The food processing industry has a variety of jobs for people in different sectors of food processing. Food processers can either work with raw materials or work in large factories to produce finished ready to eat goods. Food processors can work in various sectors such as meat procesing, agriculture, or operate processing equipment.
Food processing positions are often entry level positions requiring little to no formal education to begin work. Food processing workers must have knowledge of all safety and food regulations set forth by the FDA and other government organizations as well as those set forth by the standard of quality of their respective employer.
Food processing workers either work in large manufacturing companies, or in processing plants adjacent to farms. Food processors employed in the meat packing industry work in slaughter houses. Often times food processing employees are required to operate heavy machinery which may pose a potentially dangerous risk.
Earning vary by location, industry and specialization. On average, food processing employees make anywhere between $22,000 and $25,000 annually with possible added benefits depending on employer. Food processing employees, such as meat packaging employees, may belong to a labor union of some sort who can negotiate better working conditions as well as higher rates of pay and other benefits.*
*According to the BLS, http://www.bls.gov/oco/
Employees who show management or supervisor potential or who have extensive experience may be selected for promotion to managerial or supervisor positions. These positions in general will garner larger wages. They have a less direct impact with the food processing but rather instead take an administrative overview approach.
Job Description and Outlook
Food processing employees partake in a variety of responsibilities relating to the food industry. This may include working with raw products such as agricultual crops or slaughter animals, or working in large factories to produce ready to consume snacks and other foods. Food processing employees can be general manufactureres or specialize in a specific sector of food processing such as slaughter, baking, or other type of manufacturing.

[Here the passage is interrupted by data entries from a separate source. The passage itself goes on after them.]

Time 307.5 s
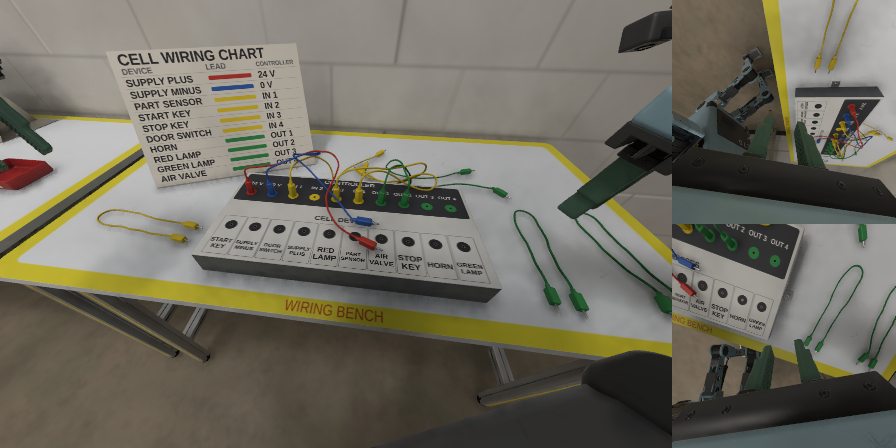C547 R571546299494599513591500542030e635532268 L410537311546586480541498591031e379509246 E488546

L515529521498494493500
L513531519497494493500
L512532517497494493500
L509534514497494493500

Bakers in the food processing industry manufacture snack cakes, cookies and other baked goods for mass food production. Bakers produce baked goods such as sliced bread in large quantities for logistical shipping to grocery stores and other retail outlet stores across the country. Bakers must be experienced in baking, especially for large quantities and must be familiar with stabilizing ingredients to help keep bread fresh longer.
Food processors in meat packing can be involved in anything from raising animals for slaughter, to working in the actual slaughter house preparing meat for packaging. Meat packers work in large factories, often with potentialy dangerous equipment such as band saws. Due to the fact that meat packaging employees work directly with raw meat materials, they must have the highest degree of sanitation.

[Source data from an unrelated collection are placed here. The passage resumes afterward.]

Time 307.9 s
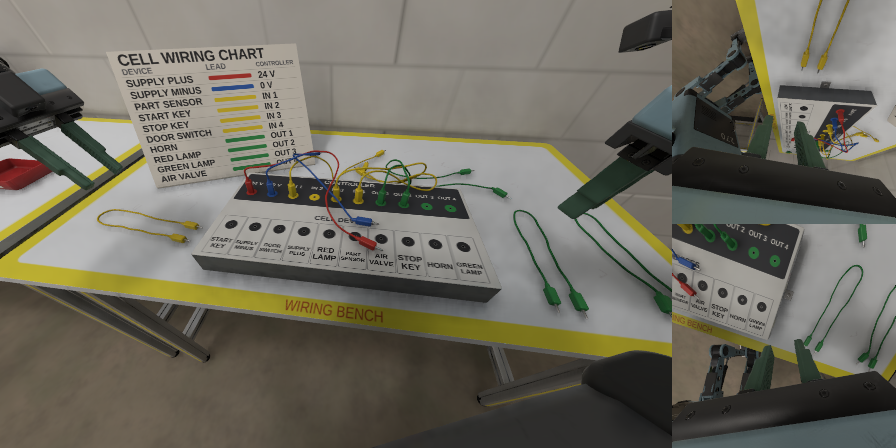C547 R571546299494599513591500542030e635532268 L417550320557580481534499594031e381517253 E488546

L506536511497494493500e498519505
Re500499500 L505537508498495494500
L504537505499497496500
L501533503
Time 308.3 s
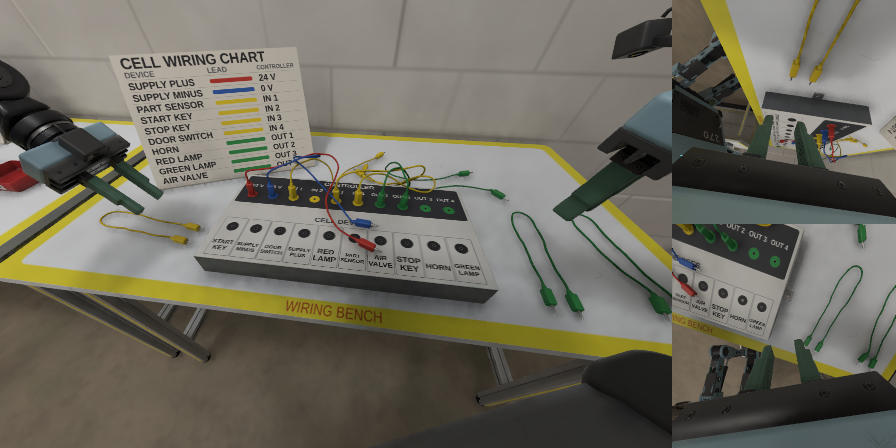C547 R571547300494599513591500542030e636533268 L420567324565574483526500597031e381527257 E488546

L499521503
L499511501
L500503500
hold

Within the the food processing industry, employees may be specially tasked to certain assignments. These include food batchmakers who prepare bulk mixes, cooking machine operators who may operate deep fryers, large industrial ovens or other machines, and package machine operators who oversee the bagging and packaging of the final product prior to outbound shipping.

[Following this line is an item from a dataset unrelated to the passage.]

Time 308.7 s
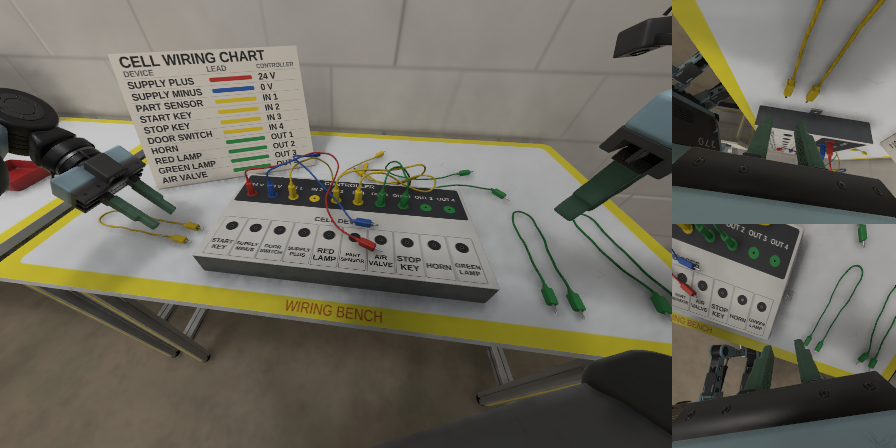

Food processing employees are subject to follow all food handling guidelines set forth by the food and drug administration as well as those of the employer. Food processing employees must be well groomed and have good sanitation habits. Employees must be either clean shaven, or wear protective materials such as hair nets and other tools.
Food processing employees often work with potentially dangerous machinery such as band saws, deep fryers, open flames or ovens. These machines have the potential to cause seriuos industry or burns. Employees must be specially trained to operate these machines to prevent injury or harm.
Demand for food processing workers will increase as the general population and need for food production also increases. Food production in general is expected to grow over the next ten years.*
*According to the BLS, http://www.bls.gov/oco/
Training and Education Requirements
No formal education or training is required. Upon sucessful hire, the employee normally places the new hire on a regimented training program to allow the new hire to become acquainted with the company operations. However, individual careers and specialized positions in the industry may require some previous training. For example, bakers often are required to have previous knowledge in baking, icing and decorating which is usually aquired during an apprenticeship or other work study program.
No formal certifications are required, however bakers n the food processing industry may seek certification through the Retail Bakers of America. In addition, individual employers may require prospective employees to take certification courses overviewing safety regulations as well as company processes.
There are a number of professional associations for members of the Food procssing industry. There are a number of associations related to specific processs or jobs within the food processing industry. These include professional labor unions for meat packers, factory workers as well as associations such as the Retail Bakers of America.